Important Implications for Shareholders

  • Potential Impact on Share Price: The issuance of new shares instead of cash dividends may increase the company’s share float, which could impact share price depending on market demand and investor participation.
  • Take-over Risk: Shareholders need to carefully consider the implications of the Take-over Code, as increasing their holdings via scrip dividends could inadvertently trigger mandatory offer obligations.
  • Overseas Member Restrictions: Investors with non-Singapore addresses may be excluded from the scheme unless they update their records and comply with supporting documentation requirements.
  • Director Discretion and Scheme Modification: Since the Board can suspend or alter the scheme at any time, future dividends may not always include the scrip option, introducing an element of uncertainty for long-term planning.

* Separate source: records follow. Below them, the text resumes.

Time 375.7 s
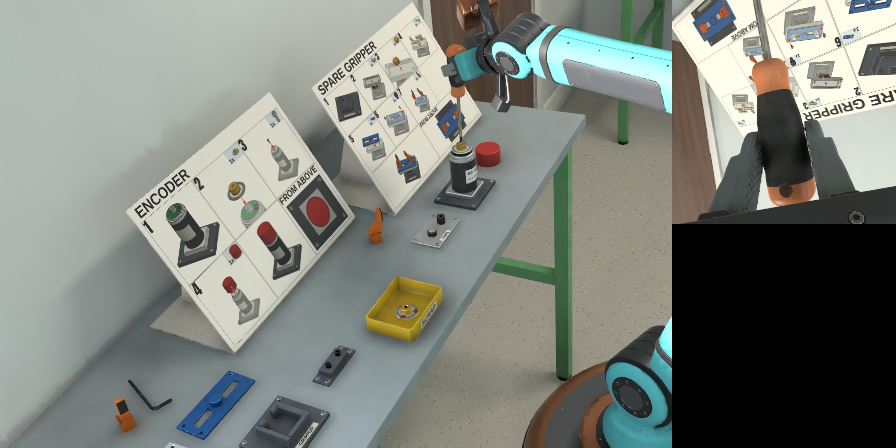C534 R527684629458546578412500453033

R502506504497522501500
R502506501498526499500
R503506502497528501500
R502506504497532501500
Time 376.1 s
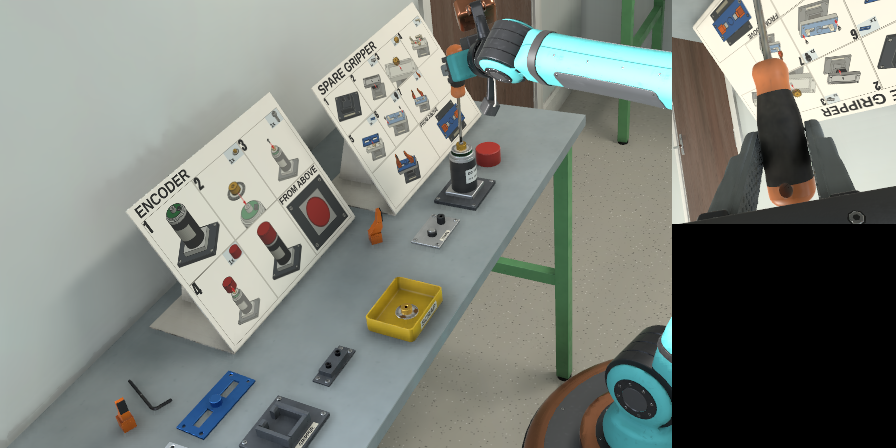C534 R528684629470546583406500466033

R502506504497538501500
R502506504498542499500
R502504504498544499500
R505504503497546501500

Investor Actions and Considerations

  • Evaluate whether to participate in the Scrip Dividend Scheme based on personal tax and investment objectives.
  • Monitor announcements from the company regarding which dividends will be eligible for the scheme.
  • Consult professional advisers regarding potential take-over implications, especially for larger shareholders or those acting in concert.
  • Overseas shareholders should ensure their eligibility by updating their mailing address to Singapore if they wish to participate.
  • Be aware of deadlines for submitting or cancelling Notices of Election or Cancellation.

Contact for Enquiries

For further information or clarification, shareholders can contact:
Boardroom Corporate & Advisory Services Pte. Ltd.
1 Harbourfront Avenue, Keppel Bay Tower, #14-07, Singapore 098632

Disclaimer

The above article is for informational purposes only and does not constitute financial or investment advice. Shareholders are advised to consult their professional advisers regarding the implications of participating in the Scrip Dividend Scheme, including but not limited to taxation, take-over obligations, and regulatory compliance. The company and its agents accept no responsibility for any losses or liabilities arising from participation in the scheme or reliance on this information.